TC-7 Source documents in obsidian_vault/raw/ are immutable Pattern constraint from Karpathy's gist scripts/ingest.py only reads from raw/; it never writes. The wiki workspace is obsidian_vault/wiki/; this is the only place code is allowed to write content.
TC-8 Page format is YAML frontmatter + [[wikilinks]] + Markdown body Obsidian compatibility Any schema drift breaks Obsidian's graph view and backlinks panel. scripts/lint.py enforces frontmatter presence and wikilink integrity.
TC-9 PDF parsing delegates to pdftotext (Poppler) via subprocess.run with the list form No PyPDF2/pdfminer allowed under TC-1 subprocess.run uses shell=False (the list form) with no shell interpolation, so filename metacharacters cannot reach a shell.

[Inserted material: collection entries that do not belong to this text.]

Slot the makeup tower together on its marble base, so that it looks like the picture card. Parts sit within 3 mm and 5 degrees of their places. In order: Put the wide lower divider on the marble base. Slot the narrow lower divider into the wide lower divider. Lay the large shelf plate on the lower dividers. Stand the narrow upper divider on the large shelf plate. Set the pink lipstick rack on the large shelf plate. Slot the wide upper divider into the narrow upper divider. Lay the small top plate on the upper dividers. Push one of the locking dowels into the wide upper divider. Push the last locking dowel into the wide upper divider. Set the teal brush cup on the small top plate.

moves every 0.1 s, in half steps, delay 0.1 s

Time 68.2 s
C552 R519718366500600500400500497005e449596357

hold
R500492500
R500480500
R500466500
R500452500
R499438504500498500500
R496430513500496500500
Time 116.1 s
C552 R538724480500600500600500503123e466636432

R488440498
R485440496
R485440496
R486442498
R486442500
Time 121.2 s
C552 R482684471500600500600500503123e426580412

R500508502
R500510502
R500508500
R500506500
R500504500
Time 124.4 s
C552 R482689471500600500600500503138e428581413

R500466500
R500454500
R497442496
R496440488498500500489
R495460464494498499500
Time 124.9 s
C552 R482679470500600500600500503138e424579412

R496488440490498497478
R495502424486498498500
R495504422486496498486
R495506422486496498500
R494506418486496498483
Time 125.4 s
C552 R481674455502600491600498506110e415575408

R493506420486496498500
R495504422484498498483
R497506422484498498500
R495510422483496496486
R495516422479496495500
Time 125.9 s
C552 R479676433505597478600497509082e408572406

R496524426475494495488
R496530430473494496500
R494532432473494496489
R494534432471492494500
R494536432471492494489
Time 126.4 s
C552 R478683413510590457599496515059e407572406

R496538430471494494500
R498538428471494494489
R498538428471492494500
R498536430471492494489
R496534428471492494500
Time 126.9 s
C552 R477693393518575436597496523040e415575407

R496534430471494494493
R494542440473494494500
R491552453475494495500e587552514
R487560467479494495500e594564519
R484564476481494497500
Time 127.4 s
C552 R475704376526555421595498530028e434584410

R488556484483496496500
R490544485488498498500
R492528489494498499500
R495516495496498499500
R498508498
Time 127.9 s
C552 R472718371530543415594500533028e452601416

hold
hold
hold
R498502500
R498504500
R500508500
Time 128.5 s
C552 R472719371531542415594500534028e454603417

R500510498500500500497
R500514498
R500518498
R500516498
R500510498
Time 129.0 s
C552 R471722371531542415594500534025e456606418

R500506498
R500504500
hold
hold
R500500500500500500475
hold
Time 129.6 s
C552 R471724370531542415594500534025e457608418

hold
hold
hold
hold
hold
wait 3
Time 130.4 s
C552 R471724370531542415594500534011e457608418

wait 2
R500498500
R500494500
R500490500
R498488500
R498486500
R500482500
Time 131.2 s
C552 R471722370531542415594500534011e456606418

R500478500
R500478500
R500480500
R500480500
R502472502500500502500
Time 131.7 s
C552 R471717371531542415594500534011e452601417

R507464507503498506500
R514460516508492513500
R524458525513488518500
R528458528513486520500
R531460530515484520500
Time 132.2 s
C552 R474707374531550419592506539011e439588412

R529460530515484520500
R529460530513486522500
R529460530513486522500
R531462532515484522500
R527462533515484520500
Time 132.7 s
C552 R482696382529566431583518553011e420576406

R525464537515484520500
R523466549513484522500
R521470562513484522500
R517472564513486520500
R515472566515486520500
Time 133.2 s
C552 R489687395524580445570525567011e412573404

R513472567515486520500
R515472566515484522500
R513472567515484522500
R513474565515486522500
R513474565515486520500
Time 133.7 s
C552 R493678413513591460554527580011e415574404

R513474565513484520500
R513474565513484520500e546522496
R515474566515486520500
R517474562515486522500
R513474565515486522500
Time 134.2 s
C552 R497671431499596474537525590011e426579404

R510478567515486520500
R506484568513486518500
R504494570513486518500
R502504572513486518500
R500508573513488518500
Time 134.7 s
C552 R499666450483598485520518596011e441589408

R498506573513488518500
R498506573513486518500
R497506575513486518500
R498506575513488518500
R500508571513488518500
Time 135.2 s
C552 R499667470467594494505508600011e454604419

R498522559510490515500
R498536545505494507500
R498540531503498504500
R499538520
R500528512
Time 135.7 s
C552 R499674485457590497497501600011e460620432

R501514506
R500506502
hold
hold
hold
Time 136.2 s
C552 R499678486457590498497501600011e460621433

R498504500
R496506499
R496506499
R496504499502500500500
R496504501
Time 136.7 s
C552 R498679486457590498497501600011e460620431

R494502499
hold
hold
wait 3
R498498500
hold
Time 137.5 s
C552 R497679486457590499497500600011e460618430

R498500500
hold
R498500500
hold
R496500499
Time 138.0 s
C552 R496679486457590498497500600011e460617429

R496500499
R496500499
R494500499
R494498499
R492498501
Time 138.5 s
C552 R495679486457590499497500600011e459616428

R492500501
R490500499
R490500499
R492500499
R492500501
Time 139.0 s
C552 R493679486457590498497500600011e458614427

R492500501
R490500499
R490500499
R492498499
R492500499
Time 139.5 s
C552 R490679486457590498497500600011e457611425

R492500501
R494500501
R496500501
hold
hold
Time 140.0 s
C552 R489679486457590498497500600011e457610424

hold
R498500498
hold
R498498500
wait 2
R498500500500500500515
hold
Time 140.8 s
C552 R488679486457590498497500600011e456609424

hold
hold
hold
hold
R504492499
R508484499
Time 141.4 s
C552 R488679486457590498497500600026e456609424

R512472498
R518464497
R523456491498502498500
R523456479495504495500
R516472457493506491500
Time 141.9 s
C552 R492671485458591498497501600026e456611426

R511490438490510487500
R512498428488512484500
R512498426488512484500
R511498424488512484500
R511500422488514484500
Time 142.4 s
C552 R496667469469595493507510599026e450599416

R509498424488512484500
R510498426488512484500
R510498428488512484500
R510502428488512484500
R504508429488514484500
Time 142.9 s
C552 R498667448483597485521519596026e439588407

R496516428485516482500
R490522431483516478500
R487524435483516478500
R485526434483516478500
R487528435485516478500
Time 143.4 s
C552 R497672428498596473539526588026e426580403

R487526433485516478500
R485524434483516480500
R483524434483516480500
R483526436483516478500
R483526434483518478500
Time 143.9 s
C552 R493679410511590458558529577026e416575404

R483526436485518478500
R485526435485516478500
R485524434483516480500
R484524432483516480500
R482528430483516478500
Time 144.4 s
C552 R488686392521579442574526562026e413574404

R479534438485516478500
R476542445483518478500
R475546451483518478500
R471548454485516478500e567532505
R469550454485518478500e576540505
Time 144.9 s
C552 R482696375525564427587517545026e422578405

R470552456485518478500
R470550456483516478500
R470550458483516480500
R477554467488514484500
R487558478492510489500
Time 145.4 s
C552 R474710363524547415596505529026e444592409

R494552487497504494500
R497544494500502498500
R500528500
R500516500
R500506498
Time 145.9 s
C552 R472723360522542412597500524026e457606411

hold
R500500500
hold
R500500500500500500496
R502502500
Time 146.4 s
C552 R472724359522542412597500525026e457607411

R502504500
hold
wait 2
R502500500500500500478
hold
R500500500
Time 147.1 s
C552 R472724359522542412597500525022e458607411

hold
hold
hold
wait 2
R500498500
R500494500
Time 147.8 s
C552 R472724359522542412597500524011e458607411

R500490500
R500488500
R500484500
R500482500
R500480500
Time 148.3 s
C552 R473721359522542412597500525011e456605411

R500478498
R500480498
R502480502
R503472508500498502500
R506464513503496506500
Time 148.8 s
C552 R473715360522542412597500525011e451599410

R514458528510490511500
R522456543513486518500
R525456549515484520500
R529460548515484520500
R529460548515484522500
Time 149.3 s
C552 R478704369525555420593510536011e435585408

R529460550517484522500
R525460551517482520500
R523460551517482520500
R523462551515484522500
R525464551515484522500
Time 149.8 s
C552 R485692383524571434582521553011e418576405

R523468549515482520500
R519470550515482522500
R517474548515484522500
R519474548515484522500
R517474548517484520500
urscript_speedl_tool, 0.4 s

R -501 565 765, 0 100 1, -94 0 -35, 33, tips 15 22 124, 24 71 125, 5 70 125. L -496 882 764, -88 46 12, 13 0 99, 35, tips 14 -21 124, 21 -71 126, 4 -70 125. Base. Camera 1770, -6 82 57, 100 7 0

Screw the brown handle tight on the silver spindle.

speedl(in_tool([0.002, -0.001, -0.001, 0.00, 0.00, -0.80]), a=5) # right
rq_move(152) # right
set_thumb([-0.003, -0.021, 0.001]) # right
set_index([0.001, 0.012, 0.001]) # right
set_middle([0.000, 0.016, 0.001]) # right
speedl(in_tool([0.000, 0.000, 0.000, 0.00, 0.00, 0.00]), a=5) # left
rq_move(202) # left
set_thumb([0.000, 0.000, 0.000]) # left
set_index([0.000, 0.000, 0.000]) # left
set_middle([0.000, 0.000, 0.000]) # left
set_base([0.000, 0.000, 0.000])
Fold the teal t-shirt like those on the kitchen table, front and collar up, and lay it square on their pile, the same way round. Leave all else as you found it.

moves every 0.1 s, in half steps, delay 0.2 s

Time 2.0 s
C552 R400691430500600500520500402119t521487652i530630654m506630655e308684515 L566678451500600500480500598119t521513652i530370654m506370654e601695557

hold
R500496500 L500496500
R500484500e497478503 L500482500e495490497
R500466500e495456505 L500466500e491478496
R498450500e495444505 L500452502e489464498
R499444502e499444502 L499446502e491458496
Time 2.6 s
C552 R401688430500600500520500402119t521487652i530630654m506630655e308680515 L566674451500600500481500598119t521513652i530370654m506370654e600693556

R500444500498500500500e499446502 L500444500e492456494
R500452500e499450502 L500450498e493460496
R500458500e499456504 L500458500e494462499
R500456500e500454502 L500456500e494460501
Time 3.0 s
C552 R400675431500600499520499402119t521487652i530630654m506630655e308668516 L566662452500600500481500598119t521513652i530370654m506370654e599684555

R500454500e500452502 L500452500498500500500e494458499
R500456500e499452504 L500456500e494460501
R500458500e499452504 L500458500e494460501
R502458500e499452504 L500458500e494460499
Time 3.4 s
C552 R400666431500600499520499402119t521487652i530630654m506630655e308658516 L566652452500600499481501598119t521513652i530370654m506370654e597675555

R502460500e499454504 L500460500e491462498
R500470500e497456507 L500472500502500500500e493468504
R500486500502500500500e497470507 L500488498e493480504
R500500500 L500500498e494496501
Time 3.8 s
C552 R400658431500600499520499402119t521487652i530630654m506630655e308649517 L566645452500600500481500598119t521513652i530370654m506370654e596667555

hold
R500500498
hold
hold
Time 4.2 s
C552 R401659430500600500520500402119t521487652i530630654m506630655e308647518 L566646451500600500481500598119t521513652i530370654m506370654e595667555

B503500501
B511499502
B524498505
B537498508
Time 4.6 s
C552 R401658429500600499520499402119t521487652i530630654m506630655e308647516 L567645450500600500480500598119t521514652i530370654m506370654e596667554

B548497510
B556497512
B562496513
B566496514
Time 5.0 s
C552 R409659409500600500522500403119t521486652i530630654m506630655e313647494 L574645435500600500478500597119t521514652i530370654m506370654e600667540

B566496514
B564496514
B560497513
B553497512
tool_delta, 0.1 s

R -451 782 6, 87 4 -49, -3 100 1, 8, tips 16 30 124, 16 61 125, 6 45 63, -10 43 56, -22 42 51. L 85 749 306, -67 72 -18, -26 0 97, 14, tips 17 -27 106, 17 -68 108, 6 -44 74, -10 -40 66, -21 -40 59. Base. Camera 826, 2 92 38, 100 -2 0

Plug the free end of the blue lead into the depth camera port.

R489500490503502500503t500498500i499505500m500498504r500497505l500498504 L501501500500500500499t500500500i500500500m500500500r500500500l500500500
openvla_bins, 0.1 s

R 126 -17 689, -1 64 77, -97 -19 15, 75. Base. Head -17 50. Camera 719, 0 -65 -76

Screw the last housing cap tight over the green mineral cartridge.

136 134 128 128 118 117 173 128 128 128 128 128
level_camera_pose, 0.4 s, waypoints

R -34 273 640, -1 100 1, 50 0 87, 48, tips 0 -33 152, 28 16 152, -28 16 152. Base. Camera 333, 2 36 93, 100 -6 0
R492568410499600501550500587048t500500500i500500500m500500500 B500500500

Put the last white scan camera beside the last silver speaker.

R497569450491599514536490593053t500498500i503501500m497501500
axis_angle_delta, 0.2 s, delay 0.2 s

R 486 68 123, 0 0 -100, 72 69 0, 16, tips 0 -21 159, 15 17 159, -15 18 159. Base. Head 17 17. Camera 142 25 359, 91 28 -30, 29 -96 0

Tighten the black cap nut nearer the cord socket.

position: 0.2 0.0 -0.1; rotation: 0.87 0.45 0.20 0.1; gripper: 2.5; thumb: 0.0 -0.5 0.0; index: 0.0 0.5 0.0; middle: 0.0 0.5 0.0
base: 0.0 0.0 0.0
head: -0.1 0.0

2.2 Organizational Constraints

ID Constraint Rationale
OC-1 Single-operator, single-machine deployment This is a personal-knowledge-base POC. There is no multi-tenant story, no auth system, no user management, no RBAC. The threat model is explicitly single-user.
OC-2 MIT license, the code is shipped to be reused, forked and re-composed See LICENSE.
OC-3 English and Greek source corpora are both in scope The resolver's optional bge-m3 embedding stage (see section 6.4) was chosen specifically for its cross-lingual coverage.
OC-4 No secrets in git history (past or future) Enforced by .gitignore (see section 7.4); the repo declares dependencies = [] so there are no credentialled package registries in play.
OC-5 Documentation must be self-contained, someone reading only docs/ should be able to rebuild understanding without having to read all 6 000+ lines of Python This is why arc42 was chosen over a single monolithic README.

2.3 Conventions

Convention Rule
Filenames for wiki pages Keep spaces (Obsidian-friendly wikilinks): Speculative Cascading.md matches [[Speculative Cascading]]. Enforced by llm_client.safe_filename().
Decimal notation European comma notation (82,6 %, 3,8 B) throughout documentation.
Inline citations Inline Markdown links to the primary source (paper, repo, docs page). Full bibliography in each section's trailing references block when volume warrants one.
Mermaid diagrams All architecture diagrams are expressed as Mermaid so they render both in Obsidian and on GitHub. Colored subgraphs distinguish layers.
Code citations File:line references where load-bearing, e.g. scripts/resolver.py:824.
Frontmatter schema Every wiki page and this documentation system itself, uses YAML frontmatter with at least type, created, updated.

2.4 What Is Explicitly Out of Scope

Listing the non-goals is as important as listing the goals:

  • Multi-user collaboration. No auth, no sharing, no per-user state. If two people want to share a knowledge base, they share the Markdown folder.
  • Cloud fallback. There is no "call OpenAI if the local model fails" path. The local model is the only path.
  • Real-time streaming. Ingestion is batch-oriented. watch.sh triggers on filesystem events, but each file still runs the full synchronous pipeline.
  • Fine-tuning. The local model is used as-shipped. No LoRA, no QLoRA, no continued pre-training.
  • OCR of scanned PDFs. pdftotext handles text PDFs; image-only PDFs produce empty extraction and abort. See section 11.1, limitation L-7.
  • A remotely accessible web UI. The optional FastAPI app under web/ binds to 127.0.0.1:3000 by default, ships no authentication and no rate limiting, and is explicitly a localhost-only single-operator surface. Exposing it over a LAN or the public internet is out of scope and would require an authenticating reverse proxy and rate limits added outside the app. See the README "Security and privacy posture" callout.
  • General-purpose entity linking. The resolver targets the specific failure modes observed in real use, cross-document proper-noun forks, polysemy within a single document, not arbitrary EL at BLINK/ReFinED generality.

Anything in this list could be added later without violating the constraints above. Until then, it is out.